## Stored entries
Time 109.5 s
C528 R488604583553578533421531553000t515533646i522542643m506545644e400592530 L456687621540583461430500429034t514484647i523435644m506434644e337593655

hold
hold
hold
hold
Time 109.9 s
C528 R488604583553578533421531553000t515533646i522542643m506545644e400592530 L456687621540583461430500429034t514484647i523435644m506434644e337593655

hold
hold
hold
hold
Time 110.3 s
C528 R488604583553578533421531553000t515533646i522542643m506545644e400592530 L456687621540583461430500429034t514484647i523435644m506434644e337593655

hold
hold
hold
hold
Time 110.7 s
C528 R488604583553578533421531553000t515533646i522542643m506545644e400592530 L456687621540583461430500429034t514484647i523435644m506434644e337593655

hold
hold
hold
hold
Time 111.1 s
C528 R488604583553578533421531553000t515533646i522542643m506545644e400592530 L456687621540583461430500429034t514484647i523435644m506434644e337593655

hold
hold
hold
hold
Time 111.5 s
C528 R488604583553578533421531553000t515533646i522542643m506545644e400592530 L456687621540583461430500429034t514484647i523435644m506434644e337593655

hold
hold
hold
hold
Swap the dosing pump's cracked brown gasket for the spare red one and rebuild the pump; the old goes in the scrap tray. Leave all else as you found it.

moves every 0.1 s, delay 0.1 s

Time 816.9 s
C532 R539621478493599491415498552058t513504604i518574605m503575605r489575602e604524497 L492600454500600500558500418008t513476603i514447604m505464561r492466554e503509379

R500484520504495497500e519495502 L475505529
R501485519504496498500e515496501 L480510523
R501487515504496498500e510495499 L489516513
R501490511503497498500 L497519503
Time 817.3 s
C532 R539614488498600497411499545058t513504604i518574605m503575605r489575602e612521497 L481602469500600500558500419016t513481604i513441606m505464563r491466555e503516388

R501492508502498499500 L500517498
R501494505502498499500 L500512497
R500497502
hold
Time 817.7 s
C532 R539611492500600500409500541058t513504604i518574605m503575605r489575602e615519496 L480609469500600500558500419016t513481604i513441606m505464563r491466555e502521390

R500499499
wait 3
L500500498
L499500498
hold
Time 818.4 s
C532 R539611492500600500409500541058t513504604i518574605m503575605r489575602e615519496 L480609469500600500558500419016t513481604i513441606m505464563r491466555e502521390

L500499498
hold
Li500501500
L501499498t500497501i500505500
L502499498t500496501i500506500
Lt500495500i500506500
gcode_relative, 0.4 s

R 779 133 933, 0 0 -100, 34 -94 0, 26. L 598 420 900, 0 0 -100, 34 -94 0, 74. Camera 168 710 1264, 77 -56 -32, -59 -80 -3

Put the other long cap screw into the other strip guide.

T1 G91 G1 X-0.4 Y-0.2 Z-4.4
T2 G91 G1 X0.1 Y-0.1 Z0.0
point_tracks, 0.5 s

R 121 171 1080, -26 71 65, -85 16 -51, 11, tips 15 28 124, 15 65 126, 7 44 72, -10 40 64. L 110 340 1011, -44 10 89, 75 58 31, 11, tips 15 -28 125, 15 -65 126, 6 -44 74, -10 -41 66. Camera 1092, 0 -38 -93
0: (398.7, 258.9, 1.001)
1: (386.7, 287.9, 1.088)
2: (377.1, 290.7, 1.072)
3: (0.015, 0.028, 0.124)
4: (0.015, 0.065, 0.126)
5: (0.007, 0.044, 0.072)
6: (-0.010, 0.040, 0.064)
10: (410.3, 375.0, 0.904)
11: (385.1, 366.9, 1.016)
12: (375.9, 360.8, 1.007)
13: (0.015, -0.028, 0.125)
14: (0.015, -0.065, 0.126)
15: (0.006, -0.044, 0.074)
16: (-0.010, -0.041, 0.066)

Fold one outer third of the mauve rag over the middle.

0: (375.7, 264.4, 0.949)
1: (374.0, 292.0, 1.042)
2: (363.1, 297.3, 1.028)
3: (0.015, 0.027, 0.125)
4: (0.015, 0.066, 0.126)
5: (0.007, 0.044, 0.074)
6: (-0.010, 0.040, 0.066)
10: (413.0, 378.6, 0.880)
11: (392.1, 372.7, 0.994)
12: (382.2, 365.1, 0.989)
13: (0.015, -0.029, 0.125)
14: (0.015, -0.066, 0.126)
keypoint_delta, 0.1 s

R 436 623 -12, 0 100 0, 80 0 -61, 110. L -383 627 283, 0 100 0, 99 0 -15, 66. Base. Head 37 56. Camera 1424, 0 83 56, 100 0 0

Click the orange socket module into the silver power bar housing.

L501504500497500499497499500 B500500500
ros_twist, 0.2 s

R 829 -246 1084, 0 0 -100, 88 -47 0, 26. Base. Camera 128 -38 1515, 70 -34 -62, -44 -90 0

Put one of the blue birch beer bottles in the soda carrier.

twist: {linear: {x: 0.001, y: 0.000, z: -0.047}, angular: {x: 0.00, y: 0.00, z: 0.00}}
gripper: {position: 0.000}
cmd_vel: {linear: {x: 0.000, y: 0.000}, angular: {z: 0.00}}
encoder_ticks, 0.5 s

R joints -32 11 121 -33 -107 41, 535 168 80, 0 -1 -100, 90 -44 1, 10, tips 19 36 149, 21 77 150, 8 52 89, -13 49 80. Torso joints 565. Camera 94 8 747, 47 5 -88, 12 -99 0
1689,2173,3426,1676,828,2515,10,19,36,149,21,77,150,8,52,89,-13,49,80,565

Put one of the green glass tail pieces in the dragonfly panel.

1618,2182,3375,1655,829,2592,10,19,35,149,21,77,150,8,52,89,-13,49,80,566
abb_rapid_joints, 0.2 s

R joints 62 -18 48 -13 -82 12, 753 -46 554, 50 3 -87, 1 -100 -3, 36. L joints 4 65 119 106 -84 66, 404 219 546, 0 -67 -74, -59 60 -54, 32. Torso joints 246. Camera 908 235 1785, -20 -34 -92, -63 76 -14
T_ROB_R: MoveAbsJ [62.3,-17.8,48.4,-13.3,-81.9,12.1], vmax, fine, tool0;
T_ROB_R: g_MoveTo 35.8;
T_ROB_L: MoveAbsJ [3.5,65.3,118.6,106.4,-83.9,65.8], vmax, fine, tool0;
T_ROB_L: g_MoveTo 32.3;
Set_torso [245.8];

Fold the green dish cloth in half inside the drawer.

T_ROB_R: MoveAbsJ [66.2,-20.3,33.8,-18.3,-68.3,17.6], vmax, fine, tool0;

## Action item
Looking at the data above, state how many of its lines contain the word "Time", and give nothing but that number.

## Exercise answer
10